Page 20 of Let You Love Me

Not a total lie.

“I don’t know why you bought that place,” my father grumbles. “You have a perfectly good roof over your head here. What are your mother and I gonna do with all this space by ourselves, huh?”

I grin. Dad didn’t support my purchase of the lake house. Not because he thought it was a bad investment, but because he wants me to move out about as much as he wants a hole in the head.

“Oh, I don’t know,” I say, unable to help my smile, “walk through the living room without stepping on a Lego for once? Enjoy being able to watch something other than cartoons during the day?”

“I like cartoons during the day,” he grumps. “Who’s going to give me my shoulder rubs?”

“Dad, Sophie has the grip of a gnat.”

“And how am I going to have an excuse to eat fruit snacks if she’s not here? You know your mother won’t buy any of that shit once she’s gone.”

I fight a smile as I step forward and press a quick kiss to the top of his head. “Dad, we’ll only be ten minutes away. We’ll still visit, have dinners on the weekend, and you can stop by anytime you want. And, hey, since I’m taking this internship, I’ll see you all the time.”

“During the season, anyway.” He purses his lips. “I know your reasons for wanting to move out, and I may not like it, but I respect it. Can’t say I’m not proud.”

I swallow over the thickness in my throat. His words are what every child, especially one who’s screwed up in the past, wants to hear from their parents. After I discovered I was pregnant, I thought I’d failed them. At the very least, I wrote myself off as being a huge disappointment, so knowing I can still make them proud, even after I’ve made mistakes, fills my heart with joy. “Thanks, Dad.”

“Only speaking the truth. I’ll tell Reid you accepted the spot. Drop by and fill out the paperwork tomorrow, then start Wednesday. That gives you a couple days to get Sophie registered at the CU day care.”

I nod as my phone pings, interrupting us, but when I check it, I see a text from a number I don’t recognize and frown.

I swipe it open, prepared to delete it when my stomach leaps into my throat.

Unknown:

What’s the minimum amount of time you have to wait before you can text a girl you’re interested in without looking desperate or uncool? Asking for a friend.

Teagan.

I almost forgot about giving him my number, too distracted by the conversation with my father.

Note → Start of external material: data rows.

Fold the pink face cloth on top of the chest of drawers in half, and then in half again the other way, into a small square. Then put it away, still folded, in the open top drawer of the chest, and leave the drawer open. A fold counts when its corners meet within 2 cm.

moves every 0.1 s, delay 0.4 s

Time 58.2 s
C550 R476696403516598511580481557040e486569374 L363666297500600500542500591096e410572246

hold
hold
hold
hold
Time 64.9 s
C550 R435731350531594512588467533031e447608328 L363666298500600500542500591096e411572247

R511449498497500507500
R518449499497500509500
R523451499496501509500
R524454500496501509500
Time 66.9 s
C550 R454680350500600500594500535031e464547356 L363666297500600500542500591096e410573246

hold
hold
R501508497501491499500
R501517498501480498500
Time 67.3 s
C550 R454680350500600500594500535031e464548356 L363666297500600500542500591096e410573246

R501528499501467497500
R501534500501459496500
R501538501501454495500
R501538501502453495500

I bite my lip, fighting the smile threatening to split my face in two. Part of me is shocked Teagan’s already reached out. This boy is a charmer, and I’m not sure what to make of it or his interest in me. It’s not like I met him in class when I was alone. He knows I have a child, yet he’s interested, anyway.

I don’t know whether to be thrilled or skeptical, which is probably why I feel a little bit of both.

“What’s got you looking so chipper?” Dad asks.

I glance up at him to find him staring and realize I’m smiling at my phone like a dope.

“Oh. Uh, nothing.” I drop my smile. “Just someone from school.” I hook a thumb toward the hall. “I better check on Soph.”

I stare down at my phone, unsure if I should respond and what to say if I did. It’s not like I have a ton of experience with men. I went from dating a little the first couple years in high school to falling in love—or what I thought was love—and getting pregnant. Whatever flirting skills I had are poorly developed at best and have long since dried up. Besides, now that I’m back home, the reality of my situation comes crashing in like a tsunami.

I can’tactuallydate him even if I want to.

Earlier, I was on a high. A cute, flirtatious boy was interested. But now, I’m stone-cold sober. I have a daughter. I’m far too busy to date, and even if I weren’t, I’m in a completely different phase of life than your average college student.

Most kids my age are only worried about their grades and which party they plan on attending over the weekend.

I’m worried about my mortgage, a leaking roof, and potty training.

Which is precisely why I shouldn’t add him to my contacts, yet I find myself entering his name, anyway.

I’m still smiling when I enter the living room to find Sophie asleep on the couch. The sight of her so innocent and peaceful tugs on my heart, even if her napping so late in the day means she’ll be up later tonight.

Deciding to take advantage of the rare time alone, I climb the stairs to retrieve the new romance novel I started the other night instead of catching up with laundry like I should.